Bank of America Stadium Traffic Plan Gets Overhaul as Events Triple and $800M Renovation Begins

Tepper Sports & Entertainment has kicked off a big traffic fix at Bank of America Stadium. Why now? An $800 million makeover starts this year. The city and Tepper Sports…

CHARLOTTE, NORTH CAROLINA - JANUARY 10: A general view of the field before the NFC Wild Card Playoff game between the Carolina Panthers and the Los Angeles Rams at Bank of America Stadium on January 10, 2026 in Charlotte, North Carolina. (Photo by David Jensen/Getty Images)
Photo by David Jensen/Getty Images

Tepper Sports & Entertainment has kicked off a big traffic fix at Bank of America Stadium. Why now? An $800 million makeover starts this year. The city and Tepper Sports each threw in $190,000 late last year, hiring Kimley-Horn to examine the area surrounding the 74,000-seat building in uptown Charlotte.

Meetings started in January. Tepper Sports, Kimley-Horn, city officials, CMPD, and Charlotte Department of Transportation have gathered twice monthly since then, tweaking event-day traffic while plotting bigger shifts down the road.

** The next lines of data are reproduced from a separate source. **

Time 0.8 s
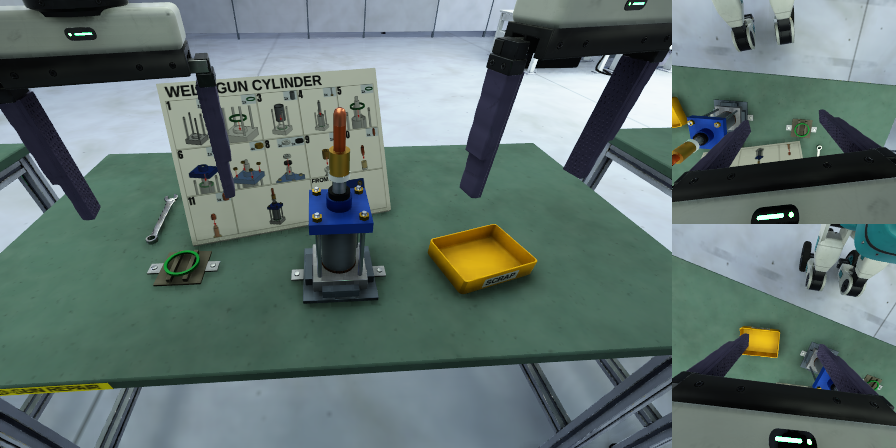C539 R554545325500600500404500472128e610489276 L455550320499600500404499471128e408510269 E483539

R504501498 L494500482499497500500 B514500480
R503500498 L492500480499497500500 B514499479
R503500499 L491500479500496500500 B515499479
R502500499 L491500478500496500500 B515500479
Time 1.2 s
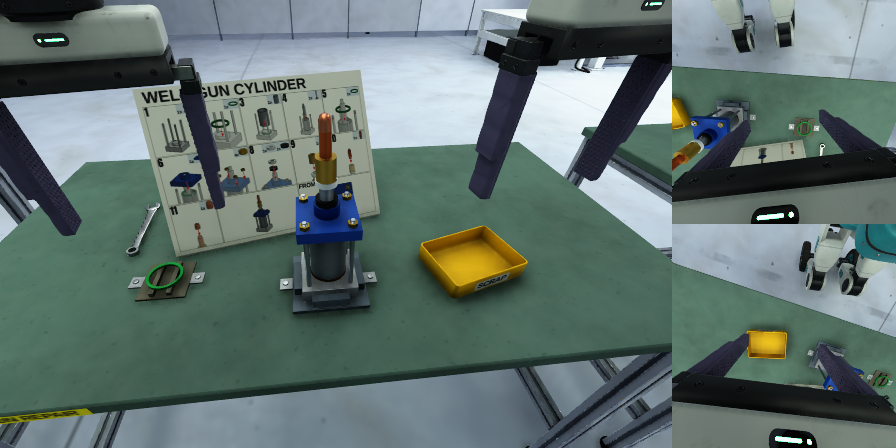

Last year, the stadium welcomed 47 ticketed events — way up from just 15 back in 2018. Charlotte FC arrived in 2019, and a push to book concerts sent attendance soaring.

Eric Sudol and Bonnie Almond work at Tepper Sports as chief revenue officer and vice president of venue operations. They told CBJ that parking and traffic issues rank at or near the top when fans share feedback about their visits. The group wants a smoother, better-coordinated traffic setup by 2030.

"It's a process that is dynamic and will be ongoing as the city continues to evolve," Sudol told CBJ. "We had to hit the reset button a little bit. Also, as we think about what we want this stadium to be, what we want this experience to be, how you get there and how you get out has a substantive impact on your overall experience."

Tepper Sports & Entertainment runs the NFL Carolina Panthers, MLS squad Charlotte FC, and the stadium itself. Making fans happy has been a top goal as events have ballooned over recent years.

The $800 million redo wraps in 2030. Construction happens in chunks so the stadium can stay open during most of the work.

This traffic study matters more than ever. The venue now books more than triple the events it did six years ago, turning traffic flow and parking into make-or-break factors when ticket buyers decide if they had a good time.